Gollisti e socialisti saranno il nuovo ago della bilancia nel caos francese post elezioni?

Sì, i socialisti uniti al fronte popolare hanno indubbiamente un rilievo decisivo, ma l’alleanza anti natura mi sembra difficile da realizzare perché non sappiamo se la France Insoumise rinuncerà alla sua identità. Anche gli altri alleati non credo potranno fare un accordo, perché gran parte delle cose che propone Melenchon non riuscirebbe a reggere la prova dei fatti.

Anche in passato ci sono stati momenti così complicati in Francia ma non come oggi. Quale la differenza e soprattutto quali saranno i riverberi in Europa di questa debolezza francese?

Ci sono stati in altri momenti di questo tipo. Per fare una citazione dotta, ricordo negli anni Venti il famoso accordo fra radicali ed altri partiti che venne definito “il cartello di 1 minuto”, perché doveva durare giusto il minuto in cui l’elettore segnava la propria scheda, dopodiché il cartello si scioglieva e ciascuno andava per la sua strada. Io temo che, per certi aspetti, anche il nuovo fronte sia una specie di cartello di un minuto. Inoltre i riverberi sull’Europa saranno importanti perché l’Europa in questo momento è sfidata, non genericamente dalla destra, ma da questo cartello antioccidentale che è il significato profondo dei cosiddetti patrioti di Orbàn. Si tratta di una formazione che vuole distogliere l’Europa dalla sua tradizione costituzionale, liberale, occidentale e atlantista per andare verso il neo imperialismo di quelle che loro credono siano le potenze emergenti come Russia, Cina e India. Questa è una sfida molto pesante per l’Europa. Dentro il ruolo che aveva la Francia, per la sua storia culturale e politica, è legato proprio alla tradizione del pensiero politico francese. Per cui di una crisi di questa componente ne risentirebbe moltissimo.

Da cosa è dipeso il testacoda del Rassemblemant national?

Il problema è in una lezione che dovrebbe valere anche per l’Italia. Ovvero non si può vincere con una destra di carattere estremista perché non è sufficiente accreditarsi come alternativa quando i cittadini sono delusi: questa è stata una grossa debolezza e poi al secondo turno il duello nel duello ha premiato le caratteristiche personali.

Quindi Rn dovrebbe farsi più meloniano?

Sì, meno estremista sicuramente: la destra se vuole vincere deve diventare un partito “nazionale”, non un partito della rabbia. Deve essere un partito della proposta, invece che un partito della gestione del possibile e non un partito che promette che si tornerà ai tempi del paradiso terrestre.

In Francia quindi è tramontata la terza via macroniana per premiare la gauche di Melenchon?

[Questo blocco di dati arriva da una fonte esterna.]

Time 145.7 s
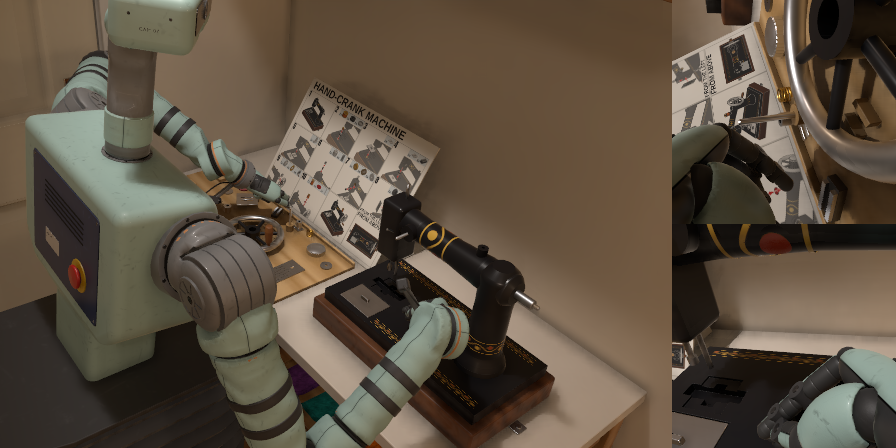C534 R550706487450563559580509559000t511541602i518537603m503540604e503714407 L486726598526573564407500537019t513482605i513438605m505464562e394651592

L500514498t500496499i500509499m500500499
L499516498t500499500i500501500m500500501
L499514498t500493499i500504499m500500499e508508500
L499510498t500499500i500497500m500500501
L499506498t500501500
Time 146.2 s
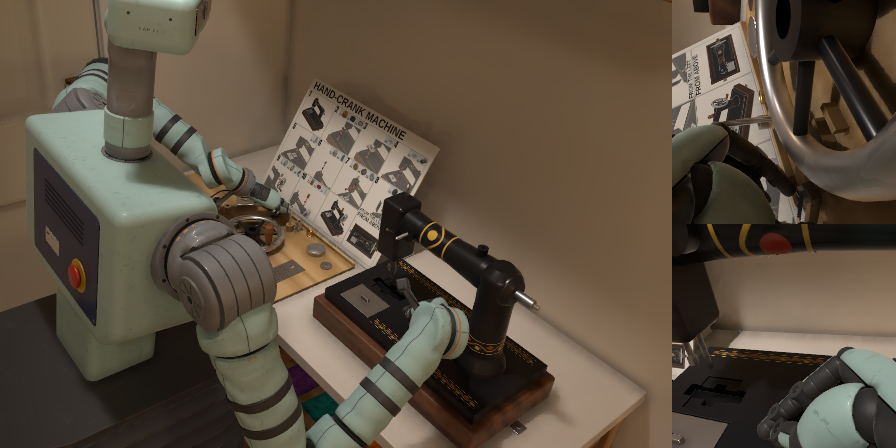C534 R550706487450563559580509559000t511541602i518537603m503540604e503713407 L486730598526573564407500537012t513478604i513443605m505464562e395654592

Non ha vinto Mélenchon, è una delle componenti del nuovo fronte popolare che è formato da tante altre forze. Senza queste altre componenti Mélenchon non avrebbe vinto, per cui gli va riconosciuto come un atto di intelligenza politica aver dovuto fare quell’alleanza. Poi però la sua natura ha prevalso.

Condivide la vulgata che va per la maggiore in questo momento nel Pd, ovvero che uniti come il Nuovo Fronte popolare si vince?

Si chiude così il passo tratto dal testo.